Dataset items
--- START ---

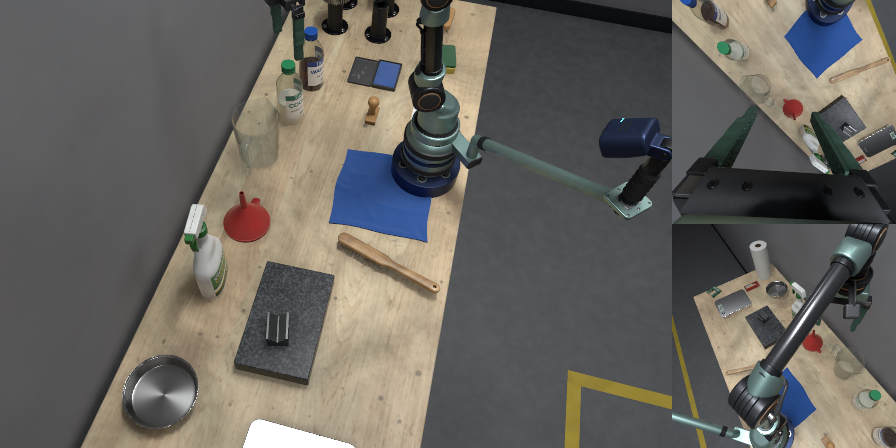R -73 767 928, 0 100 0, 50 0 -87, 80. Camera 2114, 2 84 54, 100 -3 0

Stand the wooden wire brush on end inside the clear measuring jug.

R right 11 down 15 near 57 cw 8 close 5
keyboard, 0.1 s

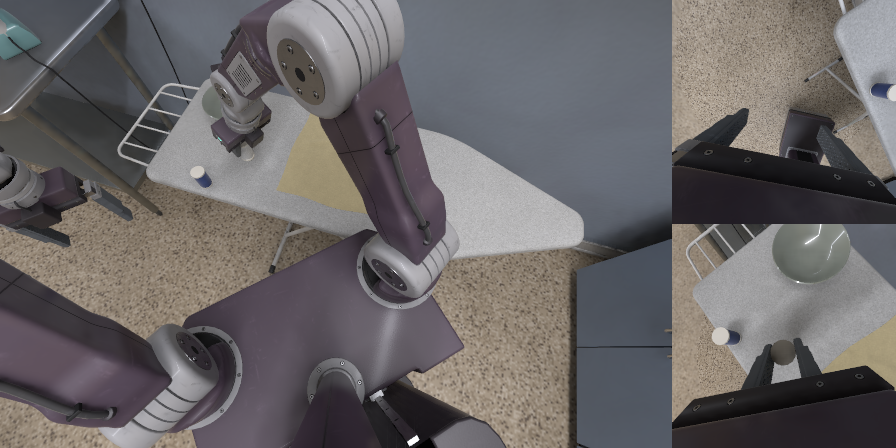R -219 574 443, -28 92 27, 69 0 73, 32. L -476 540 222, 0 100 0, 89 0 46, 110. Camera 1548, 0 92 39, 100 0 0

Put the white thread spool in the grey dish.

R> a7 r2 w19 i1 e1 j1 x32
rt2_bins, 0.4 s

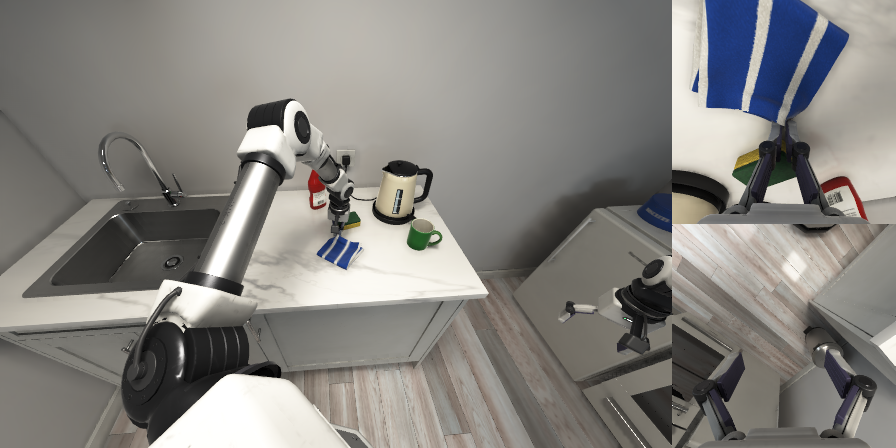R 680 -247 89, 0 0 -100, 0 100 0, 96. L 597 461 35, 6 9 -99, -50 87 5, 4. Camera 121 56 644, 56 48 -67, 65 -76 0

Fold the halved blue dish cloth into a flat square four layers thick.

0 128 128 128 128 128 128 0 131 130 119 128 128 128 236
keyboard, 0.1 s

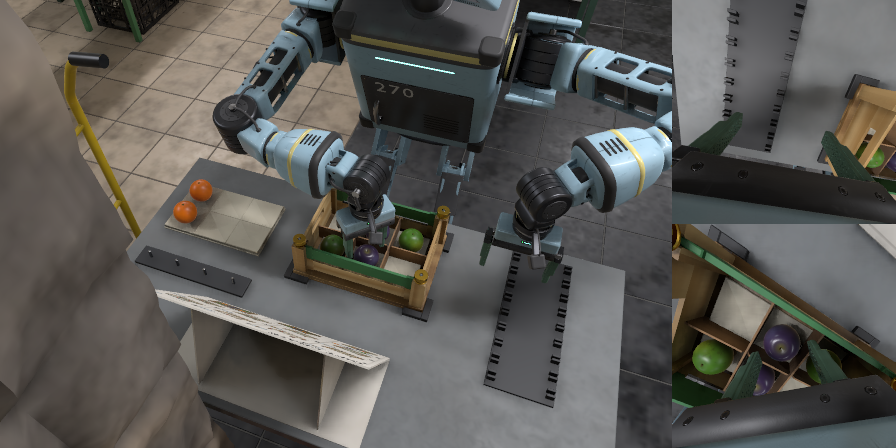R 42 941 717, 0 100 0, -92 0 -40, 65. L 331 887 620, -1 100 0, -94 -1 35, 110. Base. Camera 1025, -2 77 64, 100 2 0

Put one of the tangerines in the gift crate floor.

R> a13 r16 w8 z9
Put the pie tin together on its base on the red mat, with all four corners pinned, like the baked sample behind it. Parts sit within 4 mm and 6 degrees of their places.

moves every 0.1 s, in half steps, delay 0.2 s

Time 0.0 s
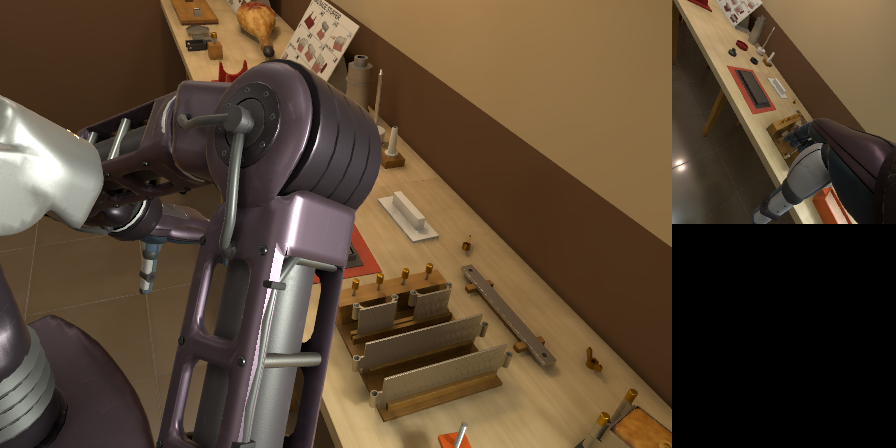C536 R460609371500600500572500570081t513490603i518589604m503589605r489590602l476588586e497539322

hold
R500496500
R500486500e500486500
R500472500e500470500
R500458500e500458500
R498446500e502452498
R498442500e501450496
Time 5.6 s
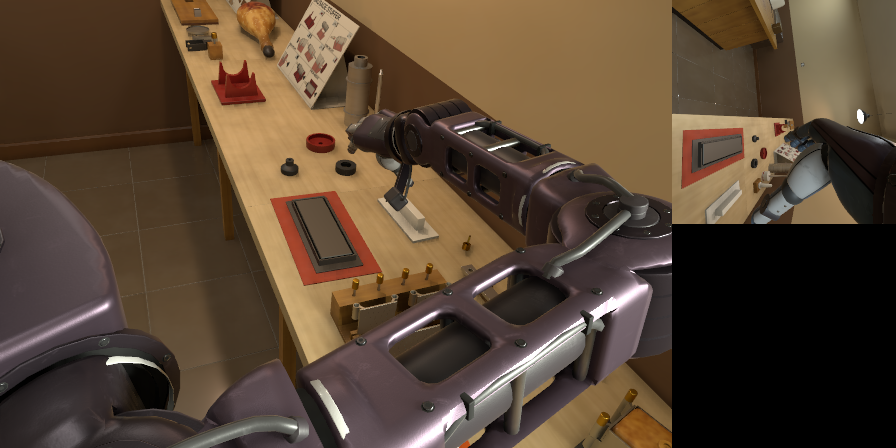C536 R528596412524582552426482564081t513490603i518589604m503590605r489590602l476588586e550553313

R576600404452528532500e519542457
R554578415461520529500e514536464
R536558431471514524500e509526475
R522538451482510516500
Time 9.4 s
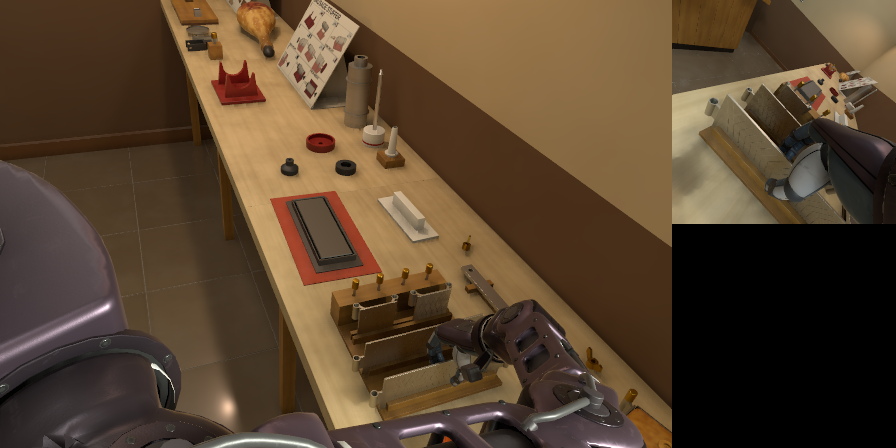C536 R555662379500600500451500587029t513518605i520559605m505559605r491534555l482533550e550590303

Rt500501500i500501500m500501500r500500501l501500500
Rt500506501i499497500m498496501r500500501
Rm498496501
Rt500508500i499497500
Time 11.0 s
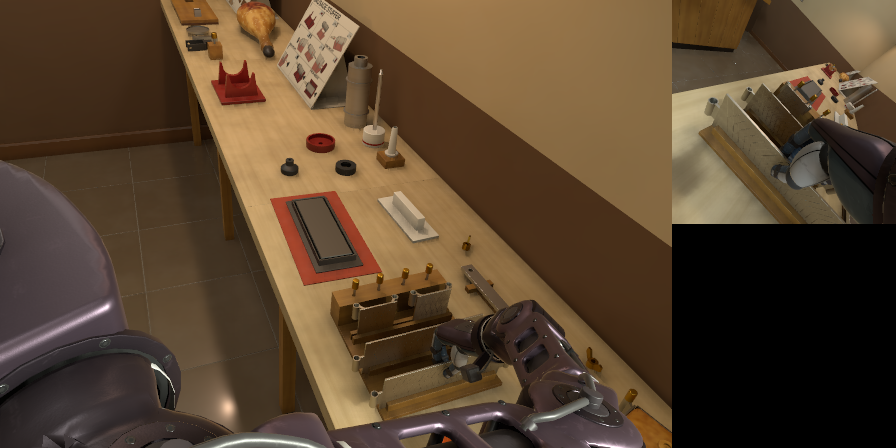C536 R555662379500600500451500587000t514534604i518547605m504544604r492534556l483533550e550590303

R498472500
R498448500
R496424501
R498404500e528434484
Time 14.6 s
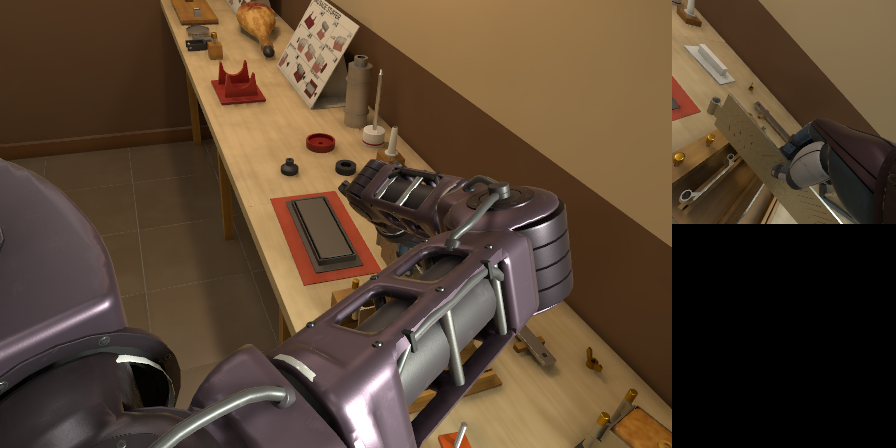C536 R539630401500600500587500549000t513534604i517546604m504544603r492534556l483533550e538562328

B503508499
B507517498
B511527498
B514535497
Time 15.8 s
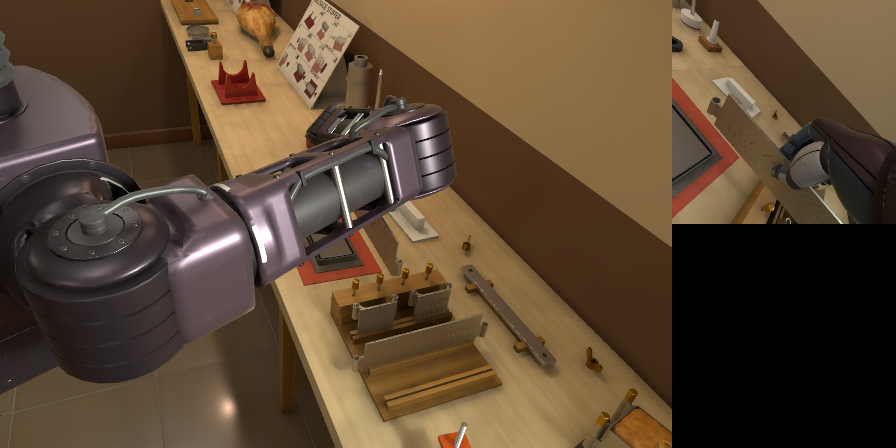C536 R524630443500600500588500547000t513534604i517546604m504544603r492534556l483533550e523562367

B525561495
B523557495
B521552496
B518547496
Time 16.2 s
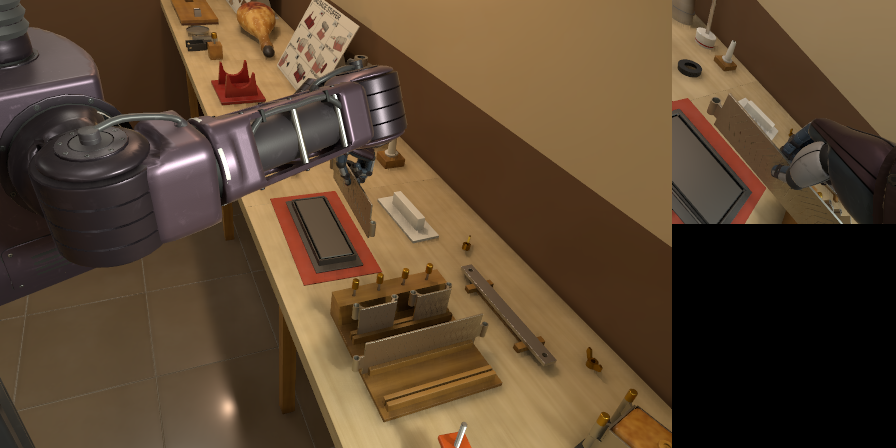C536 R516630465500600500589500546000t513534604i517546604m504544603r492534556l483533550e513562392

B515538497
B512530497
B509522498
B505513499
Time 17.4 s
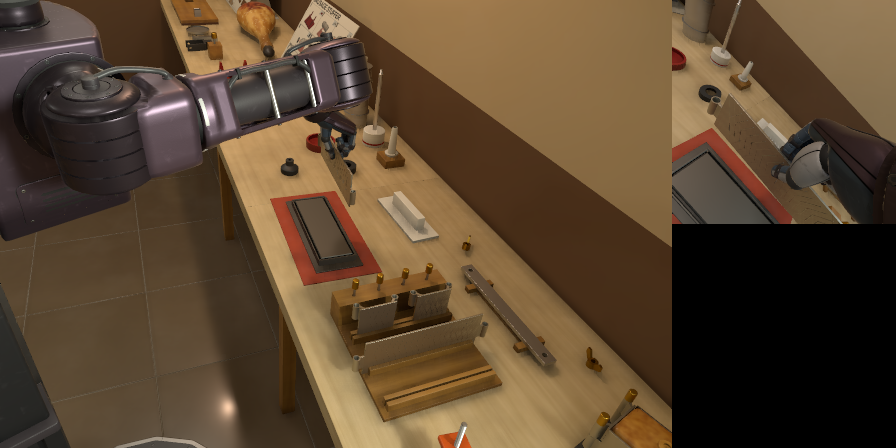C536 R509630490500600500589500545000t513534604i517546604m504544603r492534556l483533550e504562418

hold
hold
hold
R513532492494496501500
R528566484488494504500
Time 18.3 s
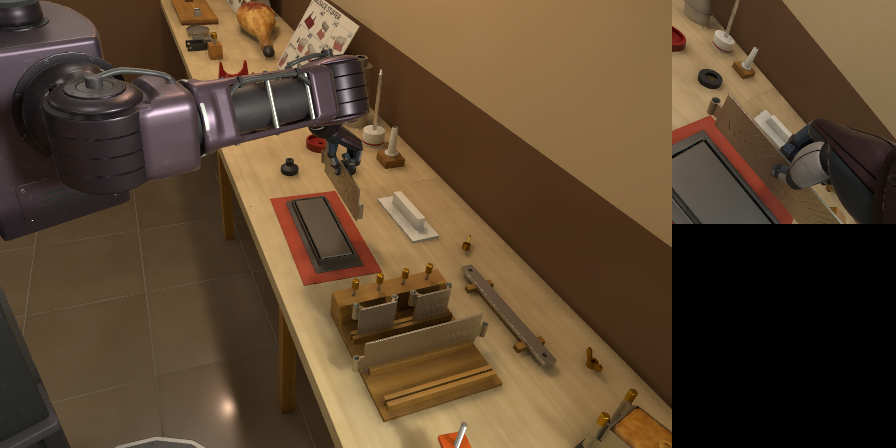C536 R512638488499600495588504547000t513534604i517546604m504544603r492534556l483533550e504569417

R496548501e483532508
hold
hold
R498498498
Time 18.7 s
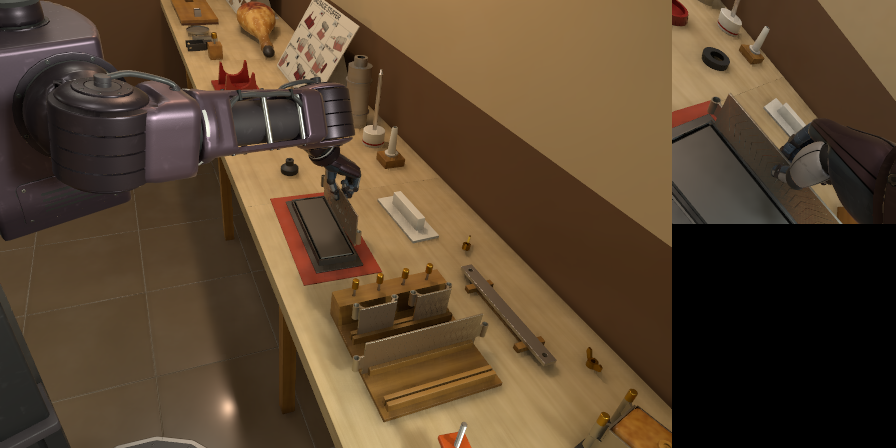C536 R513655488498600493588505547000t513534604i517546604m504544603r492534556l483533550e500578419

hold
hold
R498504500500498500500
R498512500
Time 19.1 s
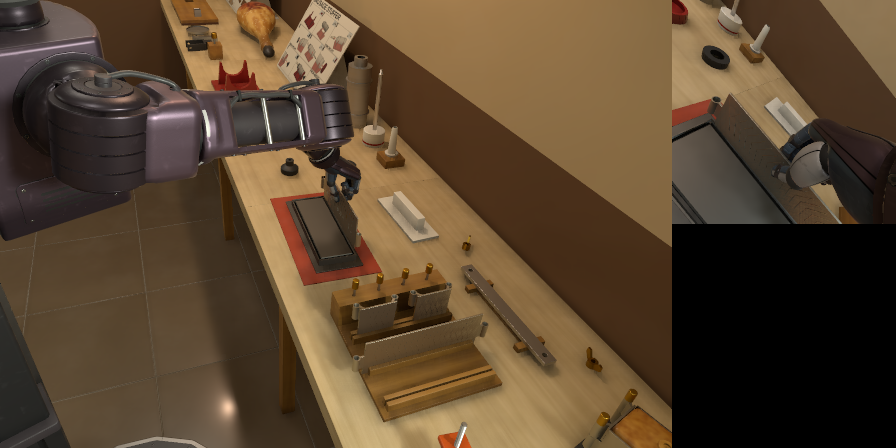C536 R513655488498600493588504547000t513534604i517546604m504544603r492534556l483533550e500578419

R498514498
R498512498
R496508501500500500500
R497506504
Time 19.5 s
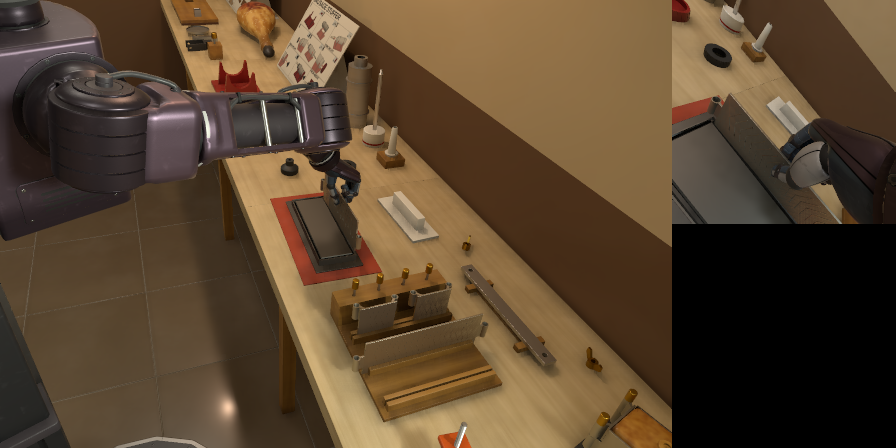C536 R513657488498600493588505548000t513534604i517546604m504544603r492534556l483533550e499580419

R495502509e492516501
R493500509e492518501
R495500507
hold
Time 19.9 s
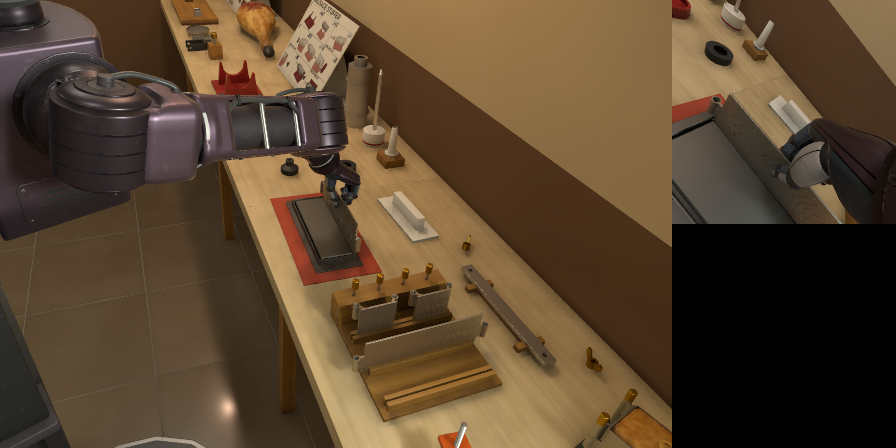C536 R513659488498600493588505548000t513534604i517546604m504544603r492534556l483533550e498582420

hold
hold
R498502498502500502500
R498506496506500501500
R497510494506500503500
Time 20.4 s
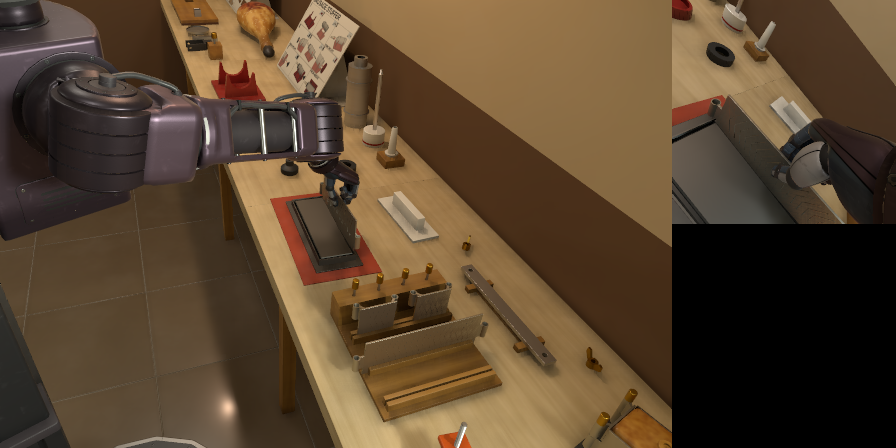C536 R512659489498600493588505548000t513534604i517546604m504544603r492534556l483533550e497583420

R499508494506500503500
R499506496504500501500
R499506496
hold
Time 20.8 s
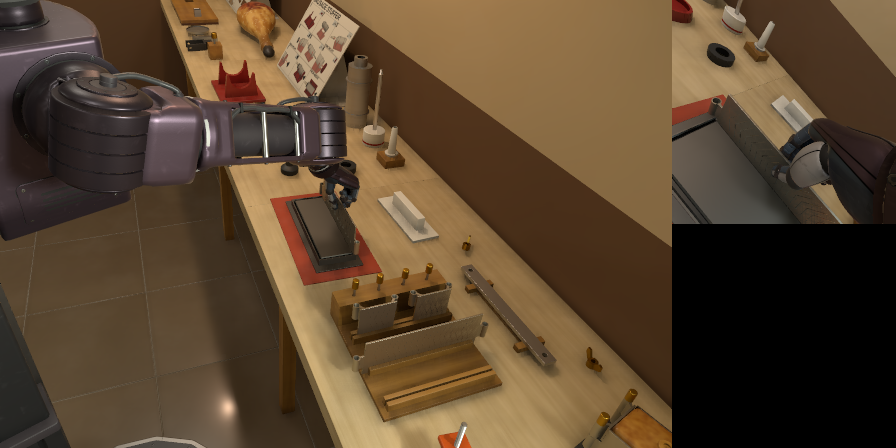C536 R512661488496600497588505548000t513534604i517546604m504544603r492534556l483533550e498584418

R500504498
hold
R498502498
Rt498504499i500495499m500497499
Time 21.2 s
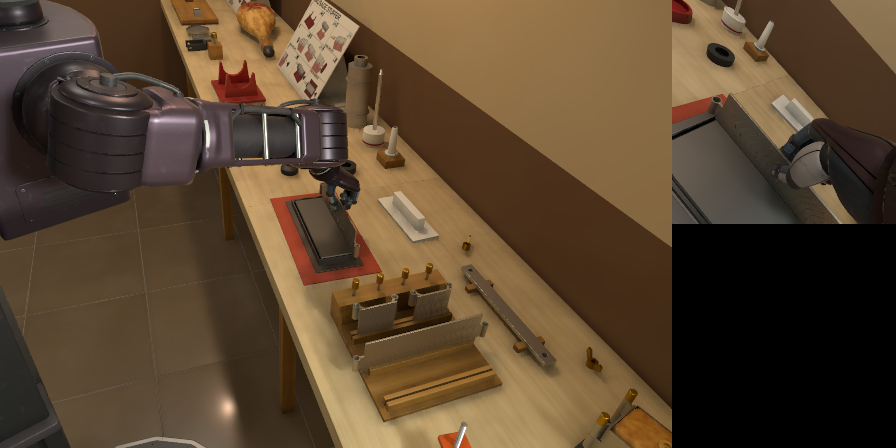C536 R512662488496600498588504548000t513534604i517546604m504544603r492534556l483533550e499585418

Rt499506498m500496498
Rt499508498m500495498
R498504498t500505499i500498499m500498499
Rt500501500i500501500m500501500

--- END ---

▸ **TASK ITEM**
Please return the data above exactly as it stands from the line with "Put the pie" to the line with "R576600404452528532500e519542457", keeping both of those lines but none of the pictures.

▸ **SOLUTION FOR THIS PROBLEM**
Put the pie tin together on its base on the red mat, with all four corners pinned, like the baked sample behind it. Parts sit within 4 mm and 6 degrees of their places.

moves every 0.1 s, in half steps, delay 0.2 s

Time 0.0 s
C536 R460609371500600500572500570081t513490603i518589604m503589605r489590602l476588586e497539322

hold
R500496500
R500486500e500486500
R500472500e500470500
R500458500e500458500
R498446500e502452498
R498442500e501450496
Time 5.6 s
C536 R528596412524582552426482564081t513490603i518589604m503590605r489590602l476588586e550553313

R576600404452528532500e519542457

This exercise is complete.